SOUTH BEND – A forensic pathologist told a St. Joseph County jury it’s “essentially impossible” to know how long two New Carlisle boys were trapped in the trunk of their mother’s car before they became overheated.
A jury listened to heartbreaking details Tuesday in day two of Jacqueline Wilk’s trial. She’s accused of neglecting her two children.
Jacqueline Wilk found her 2- and 4-year-old sons in her car trunk in her driveway in june 2011. Both boys died.
Detectives testified the outdoor temperature was about 84 degrees when they were found just before 3 p.m. on that hot June day in 2011, but it's not clear how hot the car was or how long it took for hyperthermia to set in on the boys.
The pathologist who performed autopsies on both little boys said Hollywood has a way of portraying people who do his job as being able to scientifically answer every question that comes up in a case, but this one is impossible to answer because there are so many factors, including the outdoor temperature, where the vehicle is parked, the color of paint and what else may have been in the trunk at the time.
He said it’s possible for the boys to have been in the trunk anywhere from 15 minutes to more than an hour.
The jury heard a lot of testimony Tuesday from police officers and at times it was tough to listen.
The first responding police officer to the home in New Carlisle told jurors he got there within one minute of the 911 dispatch.
"The 4-year-old, he was gasping, trying to get air," said New Carlisle officer Brian Thompson on the witness stand. "I grabbed his head and tried to do a chin lift, head tilt, so he could get more air."
Thompson also said the child's head felt "very hot," and he blew air across it, trying to cool him down.
In cross examination, the defense attorney asked that officer if he overheard any of Jacqueline Wilk's cell phone conversations after he arrived on the scene.
"She did make the statement that she lost track of the babies and was looking for them for approximately one hour before discovering them in the trunk," Thompson replied.
Metro Homicide detective Anthony Bontrager testified about his two conversations with Wilk later that day at the hospital.
"Did the defendant provide some information about what she remembered doing around the time of the incident?" asked the prosecuting attorney.
"I believe she was studying, possibly reading a book," said Detective Bontrager.
"Was there information about possibly falling asleep?" the prosecutor asked.
"I believe so," Bontrager replied.
A Metro Homicide technician told the jury he spent hours "teching" the House for evidence.
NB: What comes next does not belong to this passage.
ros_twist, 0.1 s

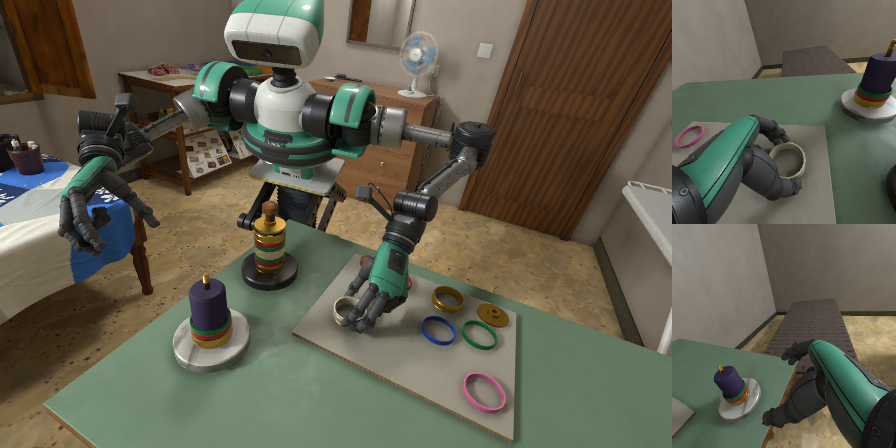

Part of that included searching the home for evidence of neglect. He testified he didn't find evidence that the children weren't being cared for but did see something that seemed "out of place."
"In the kitchen, I saw a stool had been pushed right next to the countertop, and right next to that was sticky buns, and the cabinet was open," said Detective Tom Cameron. "It was my opinion the children had accessed the cabinet on their own by climbing up on the counter to get to the pantry."
The detectives also testified they looked for a school book or any type of evidence in the home to back up Wilk's story that she had been studying downstairs around the time the boys became trapped in her car trunk, but they never found it.